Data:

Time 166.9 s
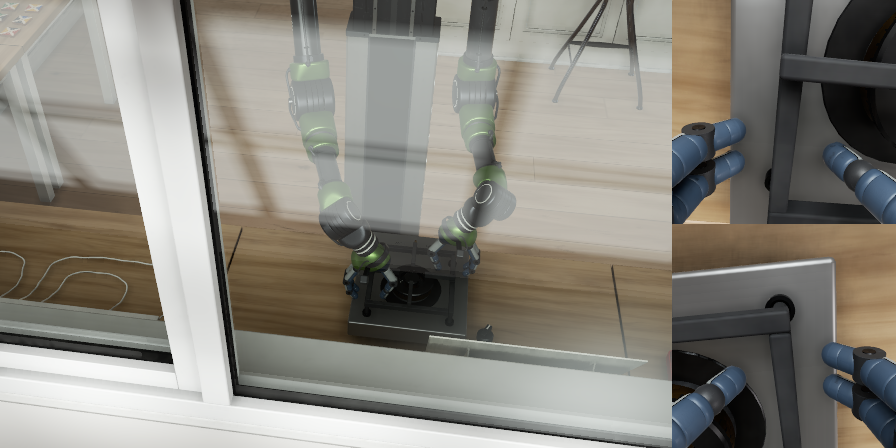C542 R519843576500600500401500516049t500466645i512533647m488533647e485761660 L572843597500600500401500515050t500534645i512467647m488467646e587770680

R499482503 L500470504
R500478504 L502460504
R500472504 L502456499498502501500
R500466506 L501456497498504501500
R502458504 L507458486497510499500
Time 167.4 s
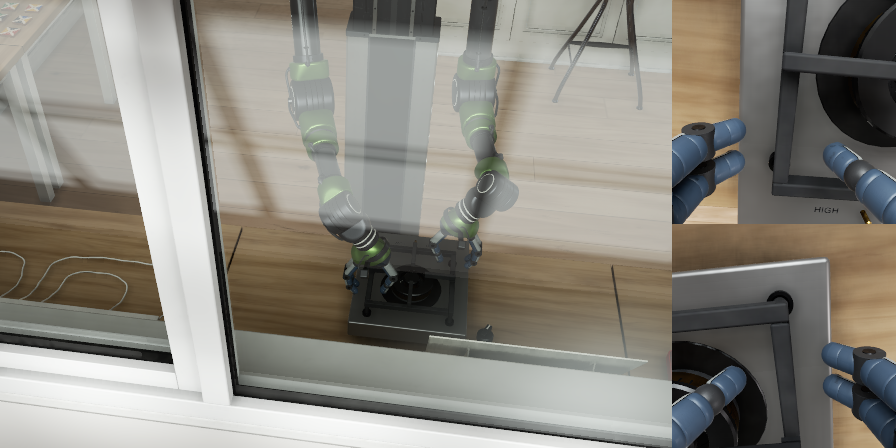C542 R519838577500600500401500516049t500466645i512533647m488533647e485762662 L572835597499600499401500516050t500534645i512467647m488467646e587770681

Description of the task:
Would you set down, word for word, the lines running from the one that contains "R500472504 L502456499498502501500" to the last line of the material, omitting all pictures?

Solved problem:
R500472504 L502456499498502501500
R500466506 L501456497498504501500
R502458504 L507458486497510499500
Time 167.4 s
C542 R519838577500600500401500516049t500466645i512533647m488533647e485762662 L572835597499600499401500516050t500534645i512467647m488467646e587770681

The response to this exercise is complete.